The sound is vivacious and contagious. Toes start tapping. Lips start curling. Muscles start moving. Hands slap against the fine leather surface of a bongo drum, the sound travels across the room. Booming vocals cry out to the audience, giving rhythm to the beat. El Rumbon’s salsa music sends vibrations up the body.
El Rumbon’s collection of merengue, salsa, cumbia, plena, bomba, chachacha, and mambo create a nonstop dance party that starts with the tapping of the feet and moves all the way up the body until it spills out at the fingertips. Essentially, their music is meant to make the audience sweat.
Last April, Charlie Izzo, a researcher at Cornell University and conga player, formed El Rumbon in order to bring authentic salsa music to Ithaca’s Latin dance community.
“My heart and soul needs this band to be playing in Ithaca,” Izzo said. “It just blew my mind that there wasn’t a real salsa band in this town given how many people love the music.”
On Oct. 15, El Rumbon will premiere its music at “MambObama,” a fundraiser for Barack Obama’s presidential campaign, at Castaways. El Rumbon is scheduled to play from 8 p.m. to midnight but said it is willing to play all night if the crowd wants.
Junior Katharina Carella said she recently developed an affinity for salsa dancing and plans on attending El Rumbon’s opening night.
“I started going to Salsa Night at Common Ground every Tuesday for social reasons,” Carella said. “And then I realized how awesome it was.”
Carella said she especially loves salsa for its upbeat tone.
“It’s fun,” she said. “You can’t not love it.
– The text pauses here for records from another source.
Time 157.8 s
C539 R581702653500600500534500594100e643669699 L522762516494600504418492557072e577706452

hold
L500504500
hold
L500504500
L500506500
I’m so excited to hear El Rumbon’s salsa music. I’m positive there will be dancing, therefore, I’m positive I will be attending.”
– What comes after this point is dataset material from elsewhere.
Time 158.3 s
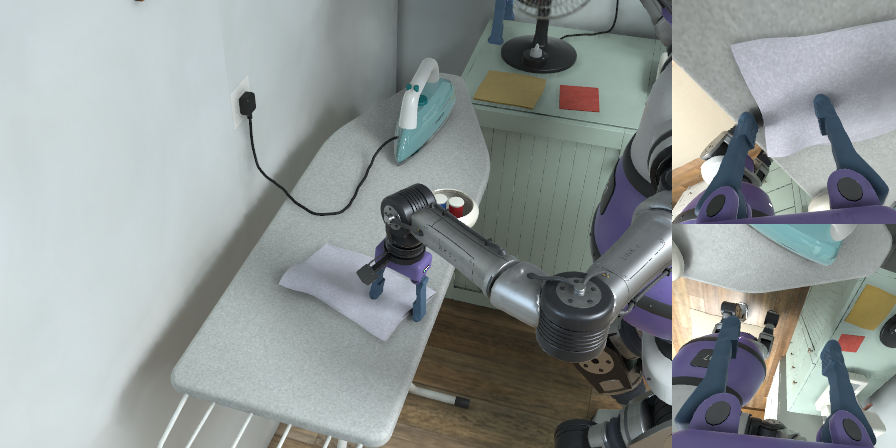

To make Izzo’s dream of making a salsa band a reality, he met up with Steve Reichlen ’00 to form the group. Izzo had heard Reichlen play music and knew that he had a passion for salsa.
Izzo called upon a former bandmate, Cesar Encisco, to become the band’s lead vocalist and bongo player. With Encisco’s help, Izzo crafted the band name “El Rumbon,” a Latin American term that means “big dance party.”
Izzo said many years ago, he cherished one Latin CD above all others: “Tremendo Rumbon.”
“When you listened to it, you felt like you were in the middle of a dance party,” Izzo said. “It was the kind of jam sessions that were solely for dancing.”
Izzo said this memory came back to him years later when he first thought of forming his own salsa band.
Encisco, a native Columbian, said salsa brings a different feel to any venue.
“A party in Latin America always has dancing,” Encisco said. “I don’t really understand the concept of a party with no dancing. No dancing, no party.”
The percussion section of this eight-man band acts as the pulse that keeps feet in motion. Izzo, Encisco and Reichlen pound on congas, bongos and timbales respectively. Together they create a drumbeat that acts as the backbone for the powerful brass and string sections.
The brass section adds a sound that weaves through the air like a snake around the crowd. Senior James Covington plays the trumpet for El Rumbon. Paul Merrill ’02 plays the trumpet and helps out with percussion. Ryan Zawel ’05 brings the heat with his trombone, vocals and percussion mix. Bassist Harry Aceto sparks the beat, and pianist Josh Oxford ’07 keeps up the high-paced tempo. With eight talented members, El Rumbon’s music is passionate, energetic and bold.
Freshman Evelyn Santiago, a dancer for the Muevete Dance Company, said she believes salsa is a great way to teach others about the Latin dance community. The dancers and musicians share a love of El Rumbon’s signature styles of music.
“Salsa music is one of the most essential parts of Latin dancing,” Santiago said. “It’s great to see that the Ithaca community is starting to see how influential it is.”
Encisco said the band’s music can’t help but be loud.
“You won’t be able to sit down, not without at least twitching,” Encisco said. “You’ll eventually end up getting out of your seat. You’ll definitely want to wear comfortable shoes.”
In addition to their premiere show at Castaways, El Rumbon will host a party Nov. 1 at Cornell University.
Izzo said he was excited for El Rumbon’s debut and its upcoming shows. He said the group is currently in talks with Muevete about performing together in the future.
“The dates are starting to roll in,” Izzo said. “We’re very pumped.”